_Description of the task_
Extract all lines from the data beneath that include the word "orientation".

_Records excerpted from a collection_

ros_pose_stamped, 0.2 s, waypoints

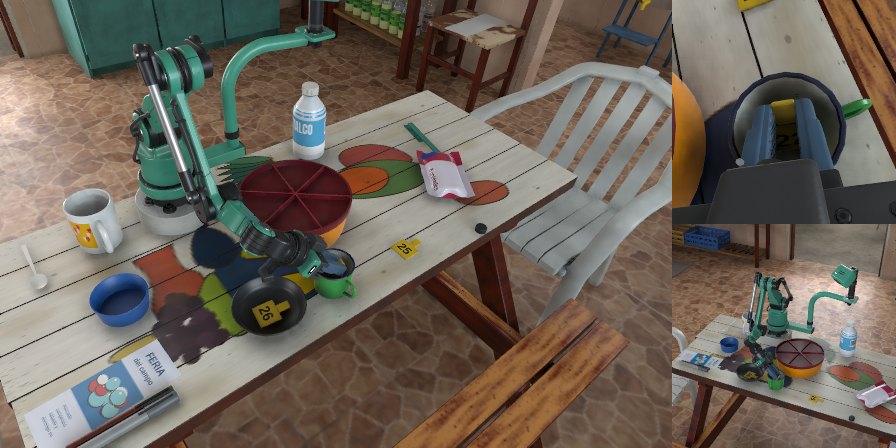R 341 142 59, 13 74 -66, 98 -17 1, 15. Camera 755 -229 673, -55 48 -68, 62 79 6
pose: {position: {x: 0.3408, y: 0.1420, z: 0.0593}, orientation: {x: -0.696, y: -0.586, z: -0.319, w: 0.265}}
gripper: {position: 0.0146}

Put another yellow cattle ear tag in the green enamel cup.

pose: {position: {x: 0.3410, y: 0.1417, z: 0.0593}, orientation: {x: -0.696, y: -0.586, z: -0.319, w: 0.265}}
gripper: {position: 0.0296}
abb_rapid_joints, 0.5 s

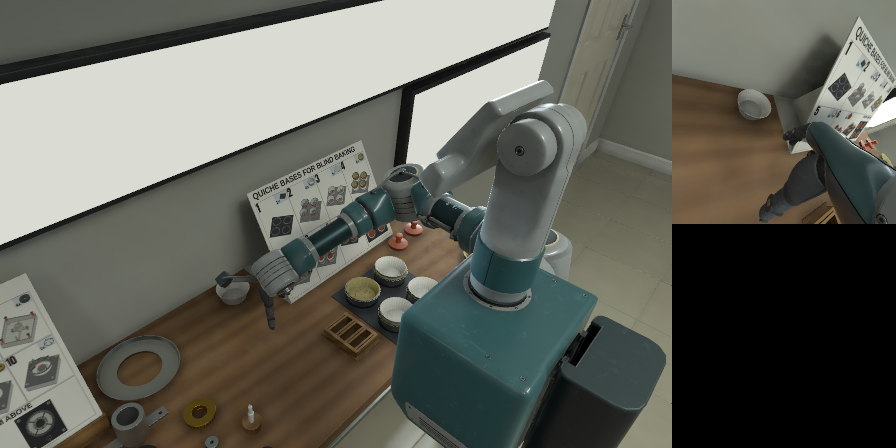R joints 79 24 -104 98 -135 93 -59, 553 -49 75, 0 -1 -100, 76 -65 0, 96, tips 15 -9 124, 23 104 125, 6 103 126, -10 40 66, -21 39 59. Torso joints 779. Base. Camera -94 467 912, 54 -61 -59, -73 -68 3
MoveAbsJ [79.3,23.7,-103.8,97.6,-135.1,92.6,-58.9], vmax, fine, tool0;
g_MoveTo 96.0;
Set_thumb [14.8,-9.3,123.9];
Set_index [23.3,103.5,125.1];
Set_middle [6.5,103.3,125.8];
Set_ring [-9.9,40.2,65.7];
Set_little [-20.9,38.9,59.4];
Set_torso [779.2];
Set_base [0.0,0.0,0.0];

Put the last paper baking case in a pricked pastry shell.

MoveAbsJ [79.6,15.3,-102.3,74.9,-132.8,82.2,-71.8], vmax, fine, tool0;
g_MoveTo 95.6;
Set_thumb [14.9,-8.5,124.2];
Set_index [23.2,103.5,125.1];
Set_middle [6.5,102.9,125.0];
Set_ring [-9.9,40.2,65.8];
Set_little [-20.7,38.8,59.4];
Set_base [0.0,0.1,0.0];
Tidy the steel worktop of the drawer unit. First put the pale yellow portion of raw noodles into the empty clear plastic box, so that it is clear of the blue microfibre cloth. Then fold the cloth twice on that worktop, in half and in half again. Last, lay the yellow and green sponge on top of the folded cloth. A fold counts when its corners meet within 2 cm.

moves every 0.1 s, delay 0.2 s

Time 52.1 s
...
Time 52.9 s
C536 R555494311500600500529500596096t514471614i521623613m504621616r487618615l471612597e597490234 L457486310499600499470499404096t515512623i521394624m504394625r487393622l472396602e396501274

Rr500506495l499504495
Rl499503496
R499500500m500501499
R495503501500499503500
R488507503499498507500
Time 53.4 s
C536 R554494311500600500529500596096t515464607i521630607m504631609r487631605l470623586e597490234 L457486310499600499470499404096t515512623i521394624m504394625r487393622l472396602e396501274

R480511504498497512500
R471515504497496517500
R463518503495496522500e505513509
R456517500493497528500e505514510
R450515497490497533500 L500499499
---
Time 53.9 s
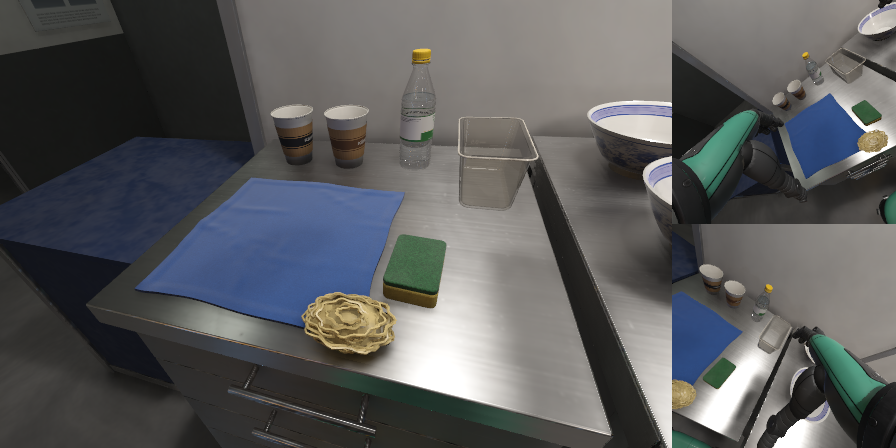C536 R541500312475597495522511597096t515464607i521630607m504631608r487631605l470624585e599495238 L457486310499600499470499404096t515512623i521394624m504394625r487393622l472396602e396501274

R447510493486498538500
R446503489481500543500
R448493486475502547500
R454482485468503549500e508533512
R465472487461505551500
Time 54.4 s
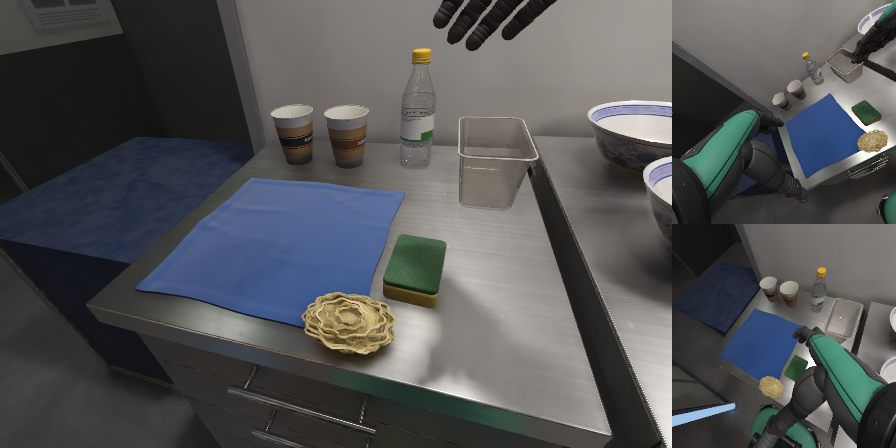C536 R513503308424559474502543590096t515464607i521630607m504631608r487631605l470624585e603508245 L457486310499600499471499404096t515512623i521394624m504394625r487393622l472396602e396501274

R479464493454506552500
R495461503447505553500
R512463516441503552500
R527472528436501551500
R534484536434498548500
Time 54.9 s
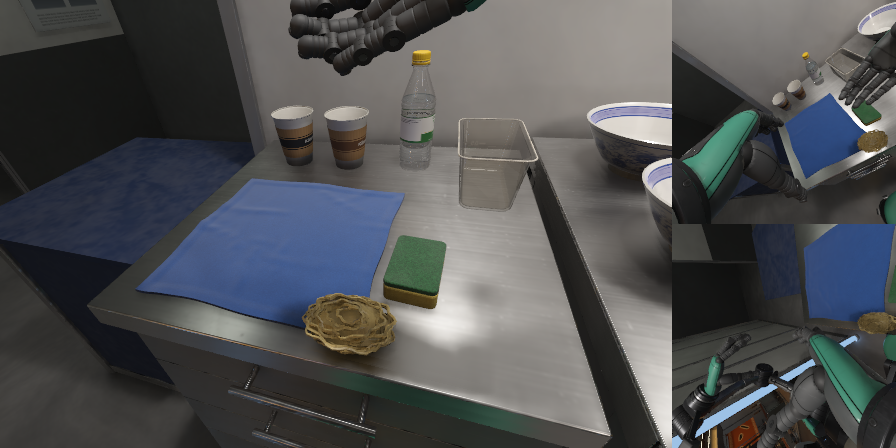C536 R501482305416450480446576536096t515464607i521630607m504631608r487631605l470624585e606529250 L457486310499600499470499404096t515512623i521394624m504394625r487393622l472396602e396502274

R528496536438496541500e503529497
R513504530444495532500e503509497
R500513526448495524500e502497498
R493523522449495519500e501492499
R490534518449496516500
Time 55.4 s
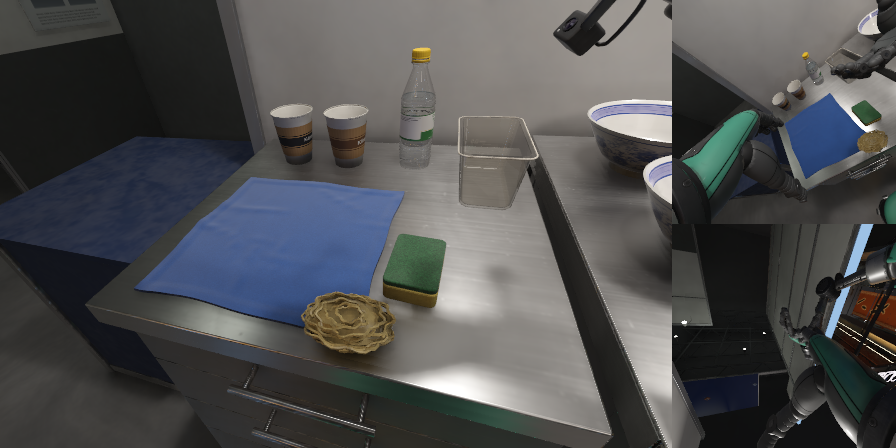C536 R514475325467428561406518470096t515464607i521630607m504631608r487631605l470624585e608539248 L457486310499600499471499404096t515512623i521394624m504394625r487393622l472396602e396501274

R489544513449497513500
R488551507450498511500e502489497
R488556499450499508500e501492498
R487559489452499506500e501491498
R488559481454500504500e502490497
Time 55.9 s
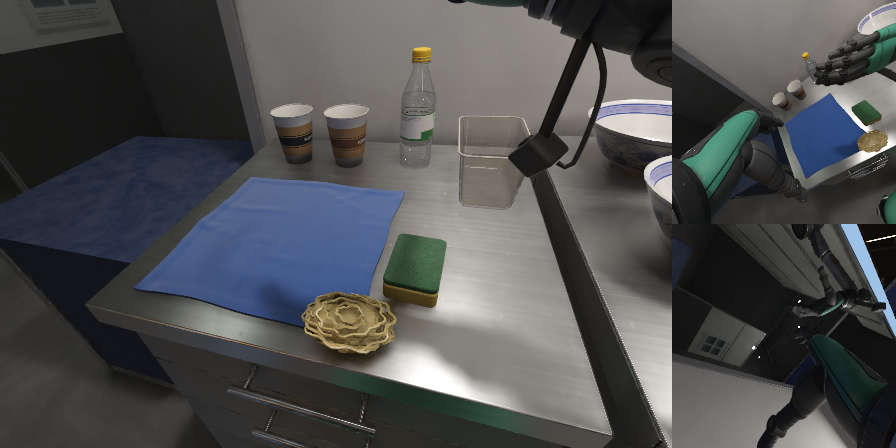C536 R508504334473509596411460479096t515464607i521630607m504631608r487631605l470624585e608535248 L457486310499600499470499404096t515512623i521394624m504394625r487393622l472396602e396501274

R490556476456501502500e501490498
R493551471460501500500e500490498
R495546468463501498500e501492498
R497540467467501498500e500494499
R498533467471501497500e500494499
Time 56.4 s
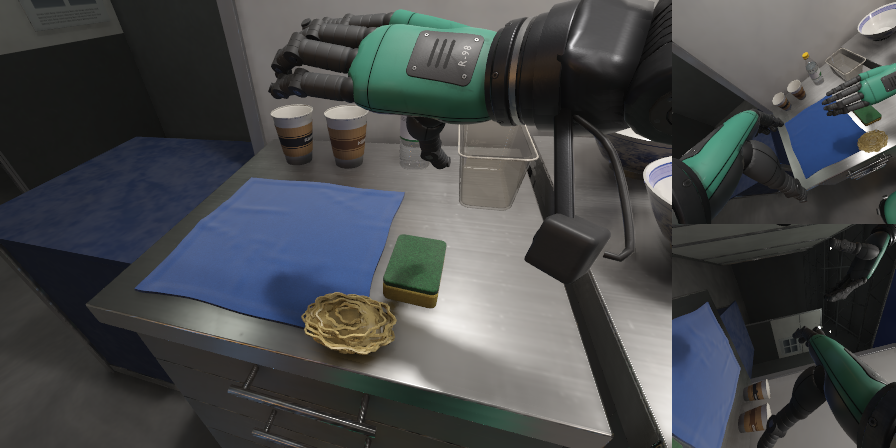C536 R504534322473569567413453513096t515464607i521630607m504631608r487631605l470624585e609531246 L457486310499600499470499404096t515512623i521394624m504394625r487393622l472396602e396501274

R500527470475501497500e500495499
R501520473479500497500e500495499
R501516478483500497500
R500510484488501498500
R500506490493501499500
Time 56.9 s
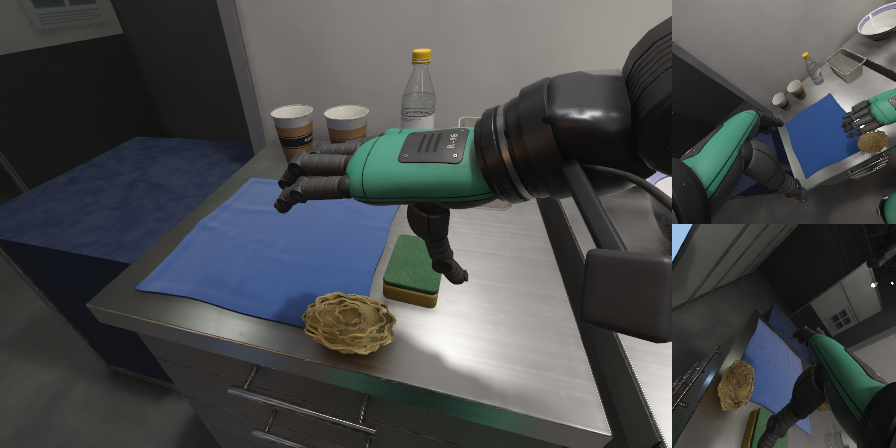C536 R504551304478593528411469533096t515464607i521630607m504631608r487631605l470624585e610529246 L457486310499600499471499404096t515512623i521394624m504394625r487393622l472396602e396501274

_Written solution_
pose: {position: {x: 0.3408, y: 0.1420, z: 0.0593}, orientation: {x: -0.696, y: -0.586, z: -0.319, w: 0.265}}
pose: {position: {x: 0.3410, y: 0.1417, z: 0.0593}, orientation: {x: -0.696, y: -0.586, z: -0.319, w: 0.265}}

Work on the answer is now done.